Rapper Aliso Black Breathes Fire at the Doll Hut
Aliso Black The Doll Hut 10/30/15
Last Friday night, the Doll Hut caught fire. Luckily, all the heat was strictly lyrical. When OC's designated punk rock dive bar chose to go off script and host a hip-hop show featuring a certified Juice County dragon like Aliso Black, we expected his bars to burn. The night before Halloween brought in a small but sturdy crew of hip-hop heads that turned up to vibe out with the Costa Mesa emcee in honor of his latest EP Little Fever.
What we got was something more akin to what a hip-hop show should be when you take away the fancy venue, the spotlight, the VIP section and swaths of fickle blog rap fans who are with you one day and gone the next. It was about real friends, cheap beer, and blunts in the parking lot. In this world, true credibility means kicking your first 16 bars acapella to open your set so people know before the beat drops that's there's true passion and your pen game. Opening acts--including the fresh, Frank Ocean-esque rhymes and R&B crooning from emcee Dave Allen and the trap boss swagger of Kevin Parx--set the tone for the night, each displaying their own creative takes on lyricism. It was almost midnight when when the headliner took the stage.
Pulling the mic close to his two front teeth, capped with a pair of glinting, gold fronts, Aliso's rhymes illustrated his trials as a lifelong hustler. Even the title of his latest recording is based a standard term in a craps game, where rolling a five is referred to as a little fever. "I called it Little Fever cuz there's five tracks on there, everybody knows a little fever if you're swift with the dice, five I'm nice," he said to the crowd before launching into the EP's first song, "Bellicose."
There was also little doubt of Aliso's skills as he ripped through his set, throwing some extra dirt on his vocals as heads bobbed to beats by OC producer Phaizrok, DJ'ed by Prime Meridian. As he paced around the stage, a white towel dangling on his head under a baseball cap, the weight of his rhymes matched his husky 6'3 frame. Every bar seemed based in fact and every hook had a story to tell. The jaw-grinding frustration in Aliso's voice on "Hard Cheese" sounded representative of a guy who has paid his dues in OC's hip-hop scene for years, though others have continuously come and gone. But in Aliso's world, the idea of fame doesn't hold much appeal if it's going to be just another word for conforming to current hip-hop radio. He'd rather rap about getting stranded in Venice Beach for 10 days, a true story apparently.

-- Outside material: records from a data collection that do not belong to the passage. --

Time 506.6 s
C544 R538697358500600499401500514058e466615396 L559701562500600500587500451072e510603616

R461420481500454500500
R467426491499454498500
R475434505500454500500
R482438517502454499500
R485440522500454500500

"I went to Venice and got captivated with all the weird shit, I was on acid and all types of shit and my family had to come get me. I wrote a song about that shit," he said before spitting the woozy weirdness of "10th Day At Venice." But for a guy who laughs and shows off those gold teeth as much as Aliso does, no set is really complete unless he uses his underground tools as an emcee to bring us something uplifting, which was the ethos behind his last and strongest joints of the night--the bouncy, low-rider jam "Citrus Money" and the lead track on Little Fever called "Blue Grits."
"Somebody told me that you can't always dwell in the negative, sometimes when shit is fucked up, you gotta just talk good shit into existence," he said. "So [Blue Grits] was kinda like that to me."
He rapped good shit into existence for the crowd as the verses slapped in unison with the gangsta melange of 808s and horns that knocked around the walls of the Hut as the late night audience whooped and hollered in between lyrics that bragged of a brighter future for a rapper ready to thrive outside the local grind. For now, since it appears he's run out of hip-hop spots to kill, there's a good chance you might see him at another punk rock venue near you as his Little Fever starts to spread.